I think we don’t listen to this closely enough when we read Jesus’ words in the Gospels. The Law, while it could not save (Gal 2:16), was itself righteous and good. It kills because it shows man his sinfulness, but it is not legalistic. Legalistic (=sinful, arrogant) people through the centuries have abused the Law; they have misinterpreted it and misapplied it, but their errors do not diminish the excellence of God’s self-revelation at Sinai.
It is right to draw a distinction in “these last days” between the administration of the Law over Israel and God’s administration of the Church under the heading of Grace. The labels we use to describe God’s various administrations of man do not suggest that the Law was ungracious. It was and is God telling man about Himself, and that makes it wonderful. That makes it freeing and precious. In fact, the Law is “profitable for teaching, reproof, correction, and instruction in righteousness (2 Tim 3:16).” As Paul says, it must be used “lawfully,” or according to the purpose for which God intended it. That’s in 1 Timothy 1:8-11.

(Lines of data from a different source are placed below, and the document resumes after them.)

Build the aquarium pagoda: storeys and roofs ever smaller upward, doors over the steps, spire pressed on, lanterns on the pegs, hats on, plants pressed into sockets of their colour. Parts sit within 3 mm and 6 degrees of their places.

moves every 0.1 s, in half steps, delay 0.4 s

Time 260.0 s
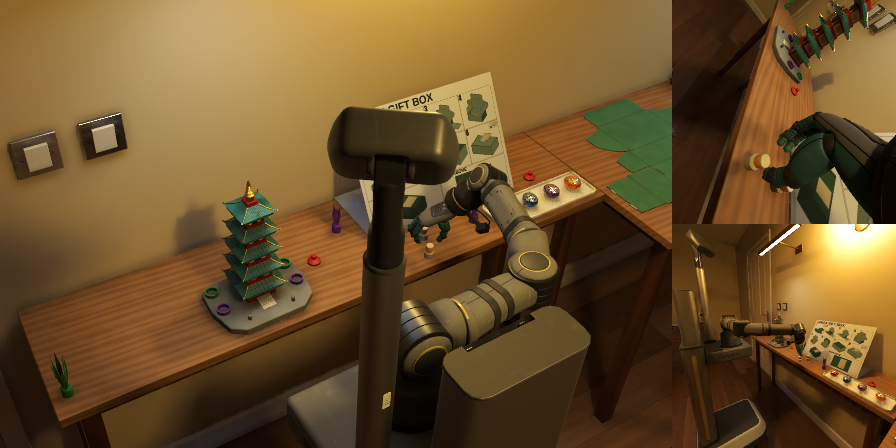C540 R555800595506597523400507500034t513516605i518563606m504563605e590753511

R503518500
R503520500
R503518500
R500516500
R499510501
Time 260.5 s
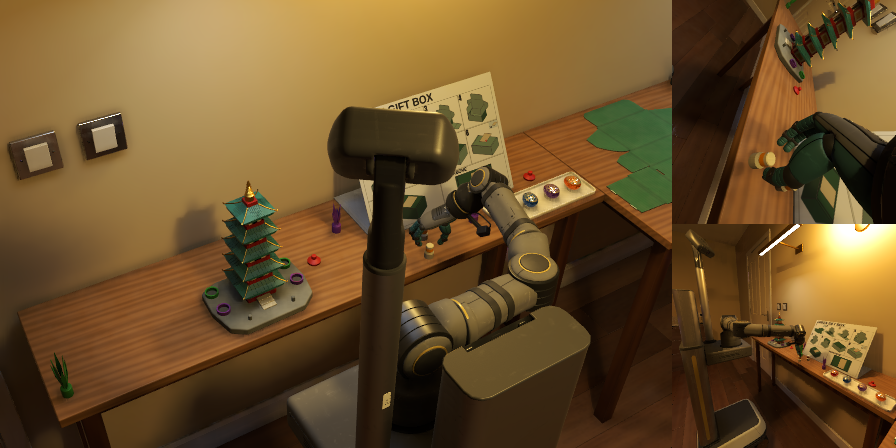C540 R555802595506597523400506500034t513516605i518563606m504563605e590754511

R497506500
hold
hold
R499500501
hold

So sermons in churches on Leviticus may be rare because of trans-dispensational issues, but I think this verse teaches us something that never changes across the ages of God’s march through history. Can you imagine a national constitution whose summary is that the citizens are responsible to love God with all of themselves and one another as they love themselves? I think there has been nothing like this Law in history. Today we have a new law. Now that Christ has fulfilled what God gave Israel through Moses, we see a similar responsibility in the Law of Christ, “Love one another as I have loved you (Jn 13:34).”
Leviticus 19:18 has three commands, and they all arrest us with their value for applicable in making peace between human beings. First is the prohibition to taking physical vengeance. This is to act out on impulses of revenge. Second is the command not to bear a grudge. Those are the impulses themselves! Can you see how the Law was written to address both the root and the fruit? The grudge goes to our hearts; the vengeance is bringing the grudge to our hands.
You shall not take vengeance,
–>PHYSICAL or OVERT SIN
And you shall not bear a grudge against the sons of your people.
–>NON-PHYSICAL or IN-THE-HEART SIN
I marvel at how God’s Law went to the heart. There was no separated, inner thought-life privacy from God’s demands. God was not content with man’s outward obedience, in mere behavior. God’s way is to insist we conform to Him in our attitudes, motivations, thoughts, desires, appetites. Here is a great distinction between the religions of the world and the worship of Yahweh in the Old and New Testaments. He claims our hearts and our hands, showing us how these are related as cause and effect.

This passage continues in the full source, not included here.